While the government wasted several years in the process, the results in this case in relation to these items we use in our homes, will be more effective regulation of items like washers, dryers and fridges, through standards, labelling and education.
However, as many of my colleagues who have spoken on this bill at second reading pointed out, there are some concerns. Many Canadians are concerned because they know they cannot trust the Conservative government when it comes to bringing forth regulations to ensure the impact of the amendments outlined in Bill S-3 will be felt. We have seen in its other actions that it cannot be trusted to take action on climate change. We have seen no regulations. After three years of promising them, there are no regulations on greenhouse gases.
There are also concerns about the Conservative government's complete failure to understand that energy efficiency is a fundamental issue for not just the environment but also for our economy.
When this bill was debated in the other place, the Senate, my colleague from Alberta, Senator Grant Mitchell, raised many important questions about this bill. In fact, while the government leader in the Senate introduced the bill, it was Senator Mitchell who was the driving force behind these ideas and this bill, and has been for some time now. He was right when he noted that perhaps one of the biggest questions was the lack of trust that Canadians have that this neo-Conservative government will do anything it promises.
I said that Senator Mitchell was the force in the Senate working on this. However, many Canadians interested in this issue have also been working on this issue and I am sure they will be pleased to see some progress. I have heard from many Canadians who say that they simply do not trust the government to implement this or any other significant environmental policy. I find that troublesome and troubling.

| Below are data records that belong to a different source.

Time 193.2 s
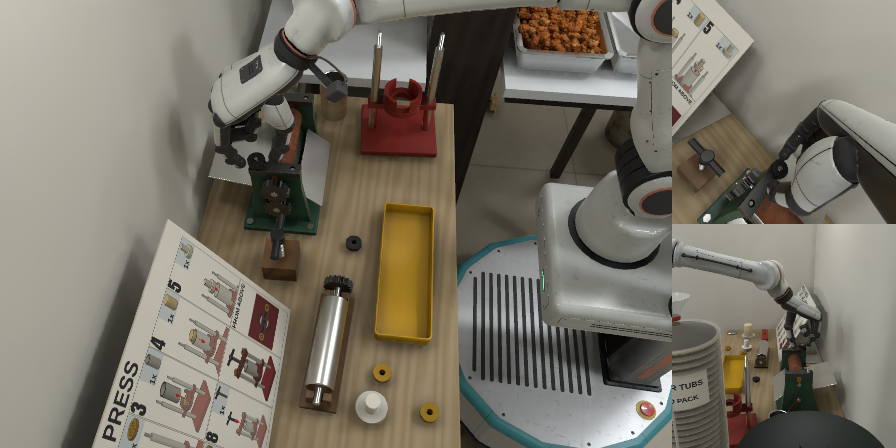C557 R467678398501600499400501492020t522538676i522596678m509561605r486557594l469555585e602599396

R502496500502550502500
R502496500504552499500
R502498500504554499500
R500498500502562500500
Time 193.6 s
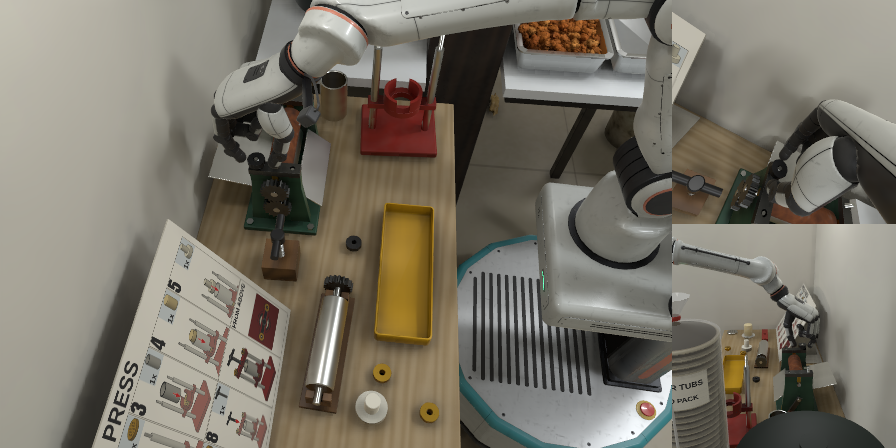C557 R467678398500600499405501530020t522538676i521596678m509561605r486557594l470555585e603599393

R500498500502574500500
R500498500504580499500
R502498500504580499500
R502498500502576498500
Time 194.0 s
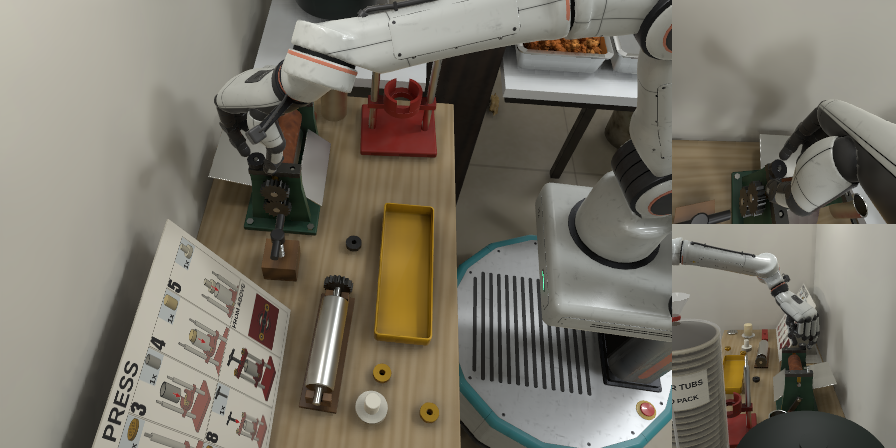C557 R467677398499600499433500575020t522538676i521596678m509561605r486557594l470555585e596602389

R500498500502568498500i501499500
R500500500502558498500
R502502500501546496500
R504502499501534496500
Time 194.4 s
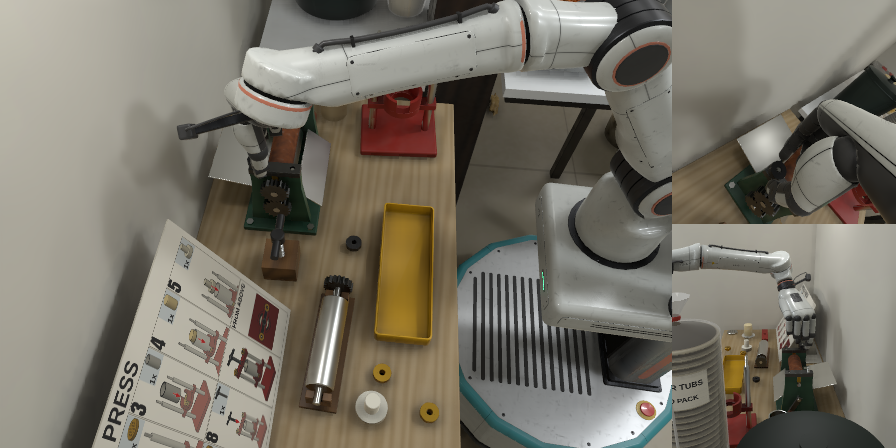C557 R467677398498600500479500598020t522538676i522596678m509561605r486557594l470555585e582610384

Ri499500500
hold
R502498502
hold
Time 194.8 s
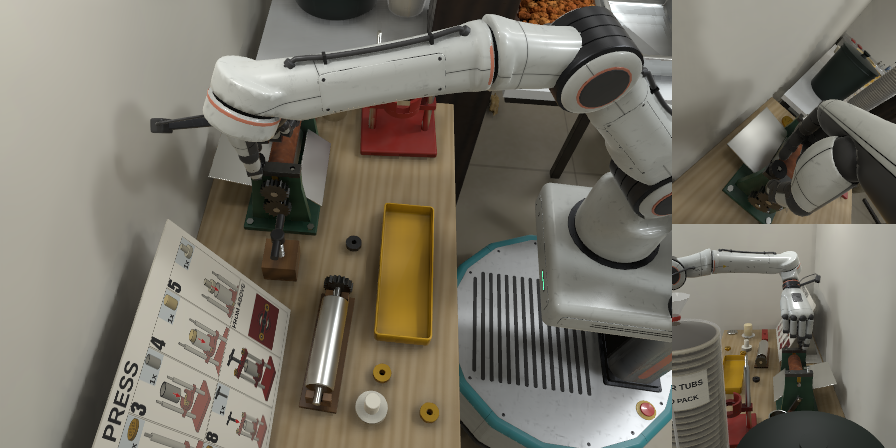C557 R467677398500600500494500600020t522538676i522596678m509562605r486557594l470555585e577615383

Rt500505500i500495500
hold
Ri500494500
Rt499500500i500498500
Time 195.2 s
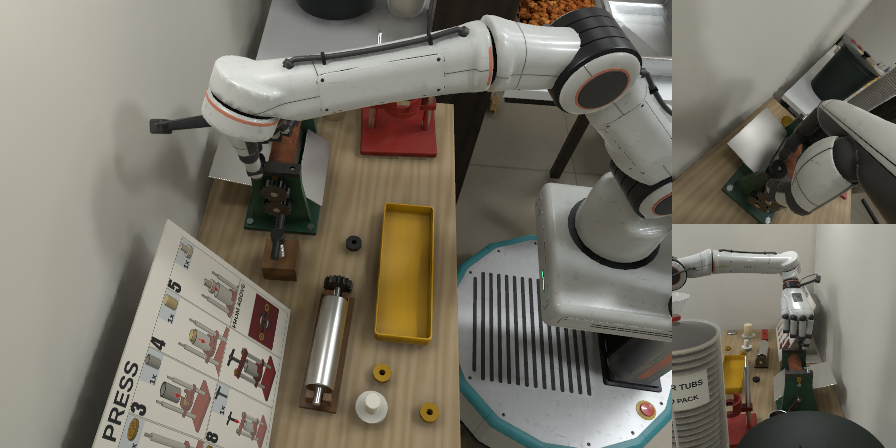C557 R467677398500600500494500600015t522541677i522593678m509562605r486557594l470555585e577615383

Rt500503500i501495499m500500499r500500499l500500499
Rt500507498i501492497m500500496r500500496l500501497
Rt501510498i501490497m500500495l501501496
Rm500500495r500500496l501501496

While the Liberal Party supports a broadening of the government's ability to regulate products that use energy, it does not disguise the fact that these changes are in isolation and that they create a false impression that the Conservatives are doing something on the climate change file. Well, they are not doing much, other than waiting for the United States to tell them what their environmental policies will be.

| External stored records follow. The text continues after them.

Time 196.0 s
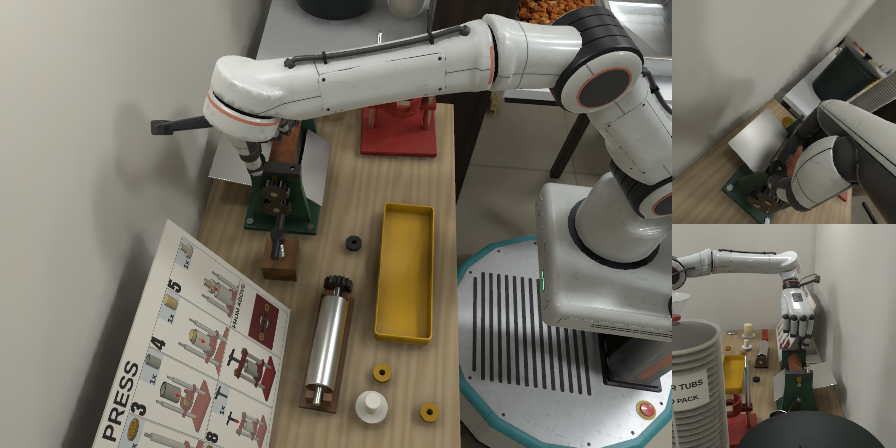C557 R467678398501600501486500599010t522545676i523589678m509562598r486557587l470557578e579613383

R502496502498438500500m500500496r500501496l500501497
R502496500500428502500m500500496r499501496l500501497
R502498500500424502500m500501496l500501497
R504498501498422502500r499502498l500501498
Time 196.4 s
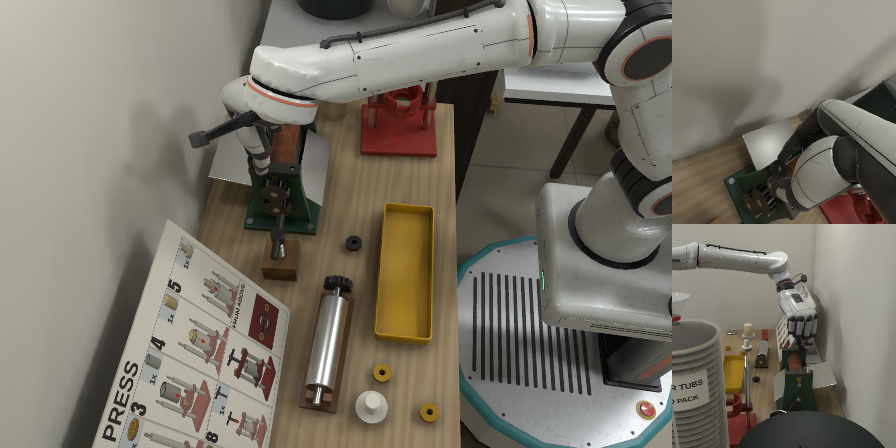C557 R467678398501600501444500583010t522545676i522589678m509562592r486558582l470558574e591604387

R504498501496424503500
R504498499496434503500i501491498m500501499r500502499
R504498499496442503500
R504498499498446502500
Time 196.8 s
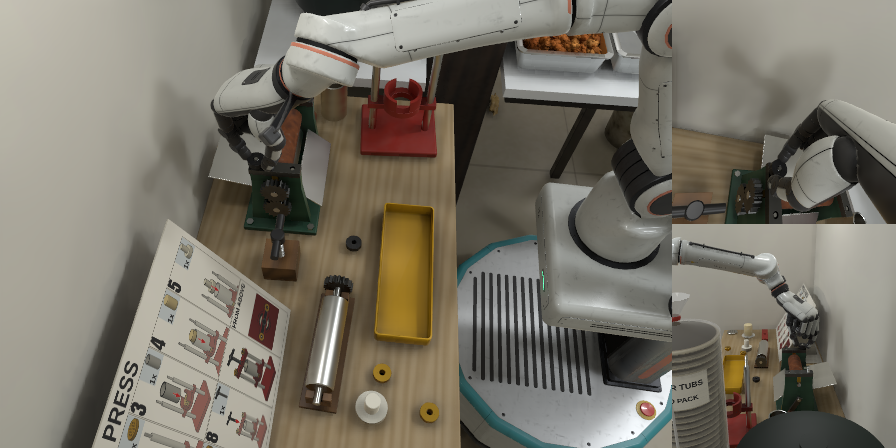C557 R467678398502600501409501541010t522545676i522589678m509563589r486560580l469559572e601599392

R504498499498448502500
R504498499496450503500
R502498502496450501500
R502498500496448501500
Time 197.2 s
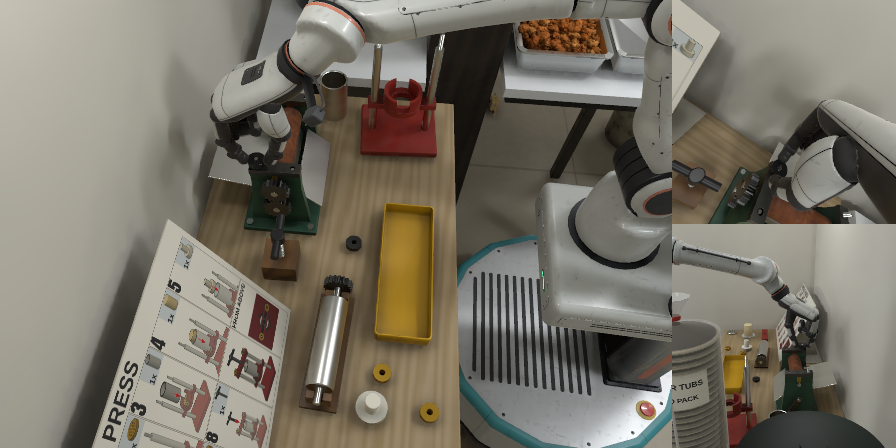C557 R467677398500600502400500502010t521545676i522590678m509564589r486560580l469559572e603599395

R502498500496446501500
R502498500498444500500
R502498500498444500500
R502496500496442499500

We used to hear the Conservatives say that they would have a made in Canada plan for climate change. We are still waiting for that plan. We are still waiting for regulations. We have seen no actual action. Moreover, not only are the Conservatives not talking about a made in Canada plan any more, now they are waiting for a made in U.S.A. plan. It is quite a change for the government, but the net effect is nothing.
This is another reason why Canadians do not trust the Prime Minister or the government on environmental matters, climate change, any more than they can trust it to properly manage our country's finances or our economy.
We saw that last year times when the government and the country were in deficit, even before the recession began. We saw that in the first two months of the fiscal year and we saw it again in August.
The government claimed in November that everything would be fine, that the budget would be balanced. Then we saw money allocated in the budget for infrastructure which was not being spent.
The Conservatives were talking about stimulating the economy. They were telling us how urgent it was to pass the budget, yet the money, under their proposal, could not be spent until April 1. They were not getting things moving even before that. How concerned were they about where the economy was going? That is discouraging, but it is another matter.
It is true Bill S-3 would lead to more energy efficient products on the Canadian market. Hopefully this time the bill will make it all the way into law.